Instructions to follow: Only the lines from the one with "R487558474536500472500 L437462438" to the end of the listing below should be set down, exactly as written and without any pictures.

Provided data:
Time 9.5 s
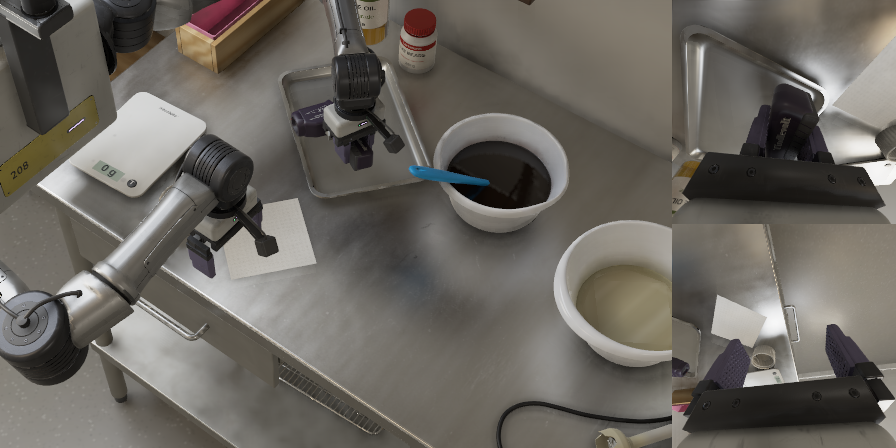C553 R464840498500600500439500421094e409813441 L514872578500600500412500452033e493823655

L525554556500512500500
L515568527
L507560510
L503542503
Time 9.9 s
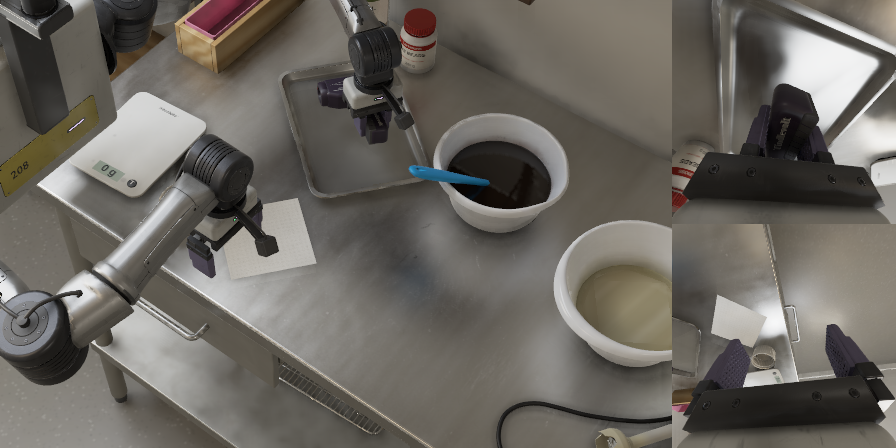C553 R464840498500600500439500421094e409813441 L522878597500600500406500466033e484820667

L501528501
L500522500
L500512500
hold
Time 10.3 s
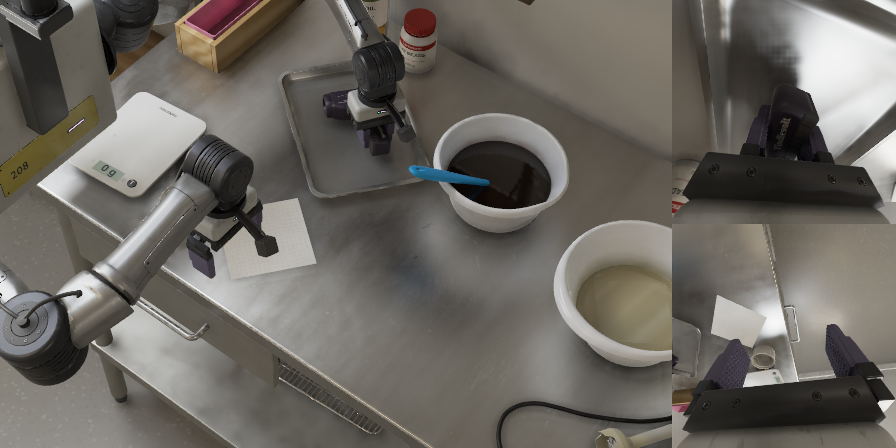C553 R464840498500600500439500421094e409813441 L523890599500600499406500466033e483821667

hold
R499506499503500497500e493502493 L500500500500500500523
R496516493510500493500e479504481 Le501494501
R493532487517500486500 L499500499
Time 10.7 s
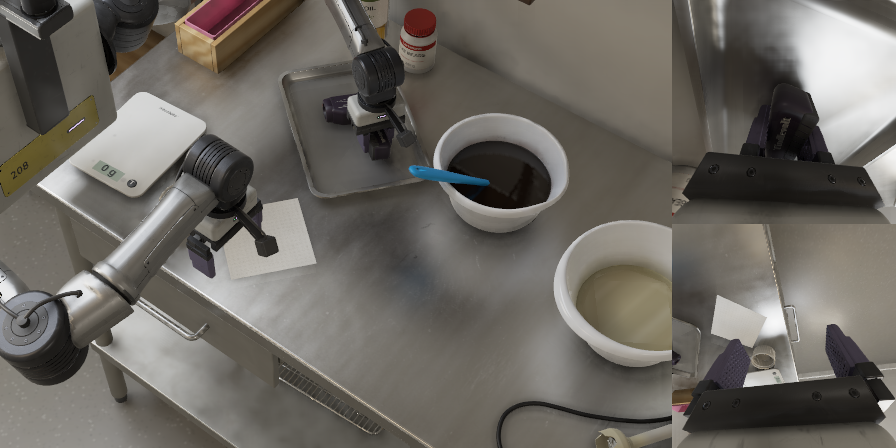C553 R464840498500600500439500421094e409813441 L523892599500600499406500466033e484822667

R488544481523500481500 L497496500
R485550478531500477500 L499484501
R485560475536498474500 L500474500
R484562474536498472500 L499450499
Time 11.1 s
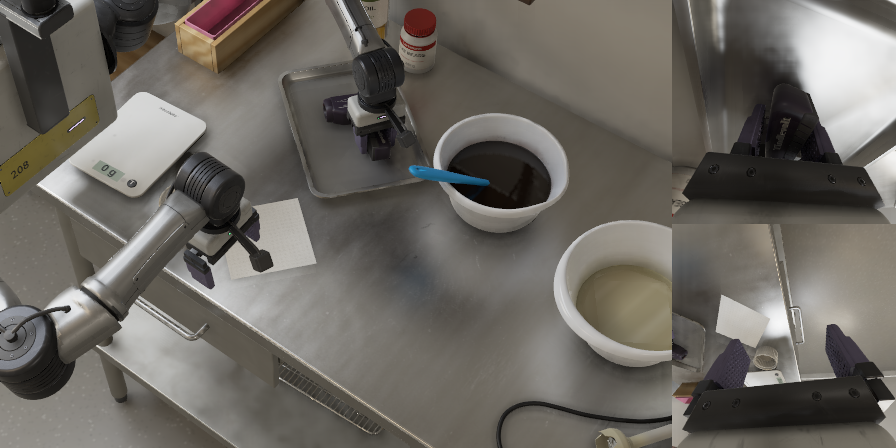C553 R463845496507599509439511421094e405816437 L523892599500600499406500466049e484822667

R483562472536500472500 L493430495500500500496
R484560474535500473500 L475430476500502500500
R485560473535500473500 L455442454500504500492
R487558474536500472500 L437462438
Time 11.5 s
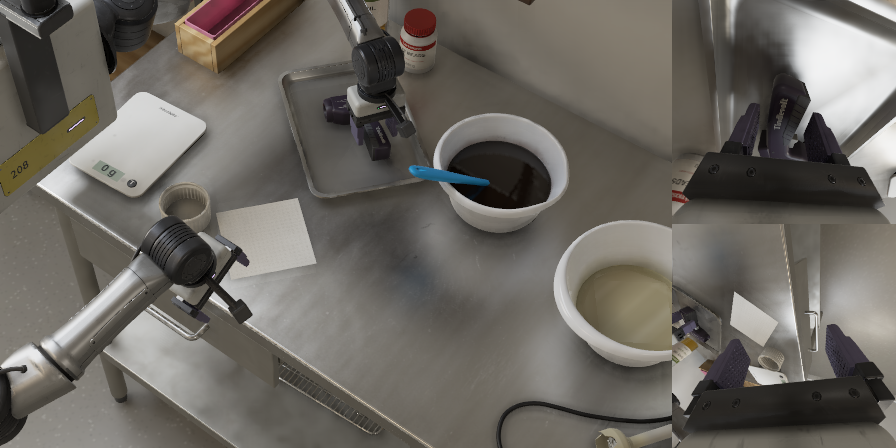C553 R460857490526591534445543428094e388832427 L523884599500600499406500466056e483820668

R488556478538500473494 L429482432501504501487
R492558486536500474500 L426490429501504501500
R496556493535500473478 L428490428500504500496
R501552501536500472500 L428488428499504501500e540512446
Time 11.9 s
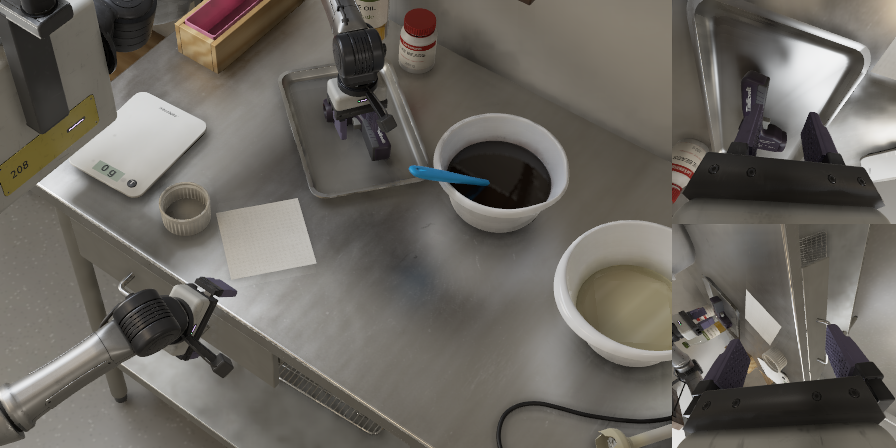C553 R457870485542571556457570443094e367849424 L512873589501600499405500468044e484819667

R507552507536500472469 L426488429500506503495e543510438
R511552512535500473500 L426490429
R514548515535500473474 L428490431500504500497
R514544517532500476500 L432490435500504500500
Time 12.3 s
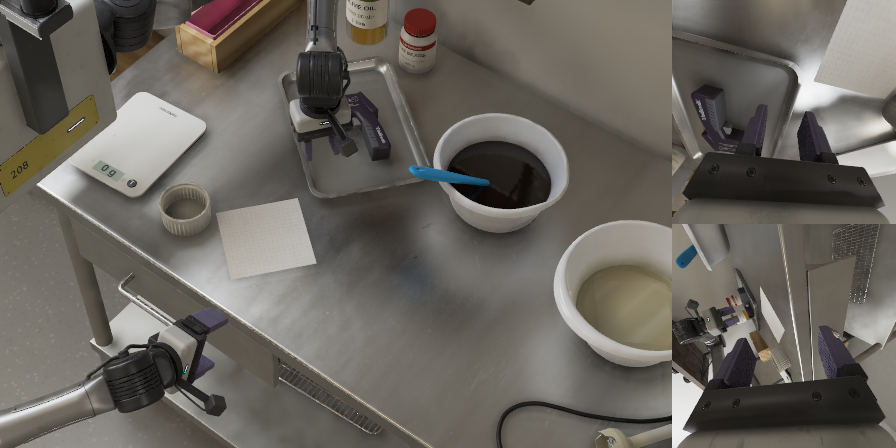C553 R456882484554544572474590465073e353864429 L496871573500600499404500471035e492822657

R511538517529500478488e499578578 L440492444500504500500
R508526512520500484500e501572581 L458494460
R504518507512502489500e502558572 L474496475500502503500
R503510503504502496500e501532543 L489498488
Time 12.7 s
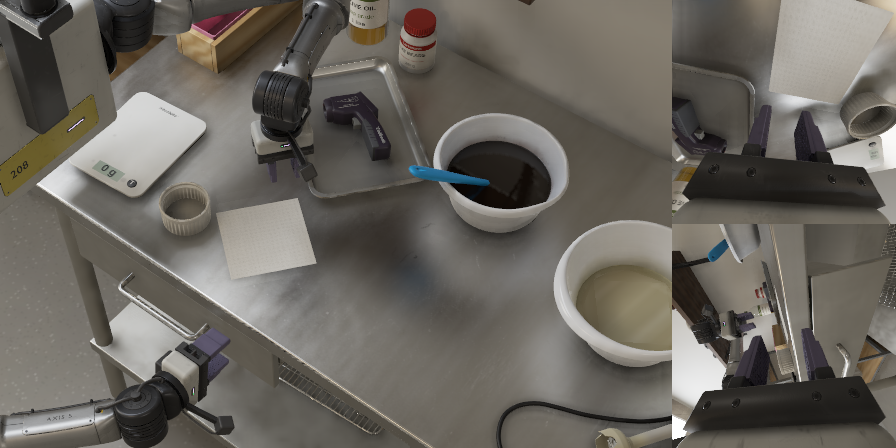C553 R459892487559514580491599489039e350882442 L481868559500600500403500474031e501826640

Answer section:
R487558474536500472500 L437462438
Time 11.5 s
C553 R460857490526591534445543428094e388832427 L523884599500600499406500466056e483820668

R488556478538500473494 L429482432501504501487
R492558486536500474500 L426490429501504501500
R496556493535500473478 L428490428500504500496
R501552501536500472500 L428488428499504501500e540512446
Time 11.9 s
C553 R457870485542571556457570443094e367849424 L512873589501600499405500468044e484819667

R507552507536500472469 L426488429500506503495e543510438
R511552512535500473500 L426490429
R514548515535500473474 L428490431500504500497
R514544517532500476500 L432490435500504500500
Time 12.3 s
C553 R456882484554544572474590465073e353864429 L496871573500600499404500471035e492822657

R511538517529500478488e499578578 L440492444500504500500
R508526512520500484500e501572581 L458494460
R504518507512502489500e502558572 L474496475500502503500
R503510503504502496500e501532543 L489498488
Time 12.7 s
C553 R459892487559514580491599489039e350882442 L481868559500600500403500474031e501826640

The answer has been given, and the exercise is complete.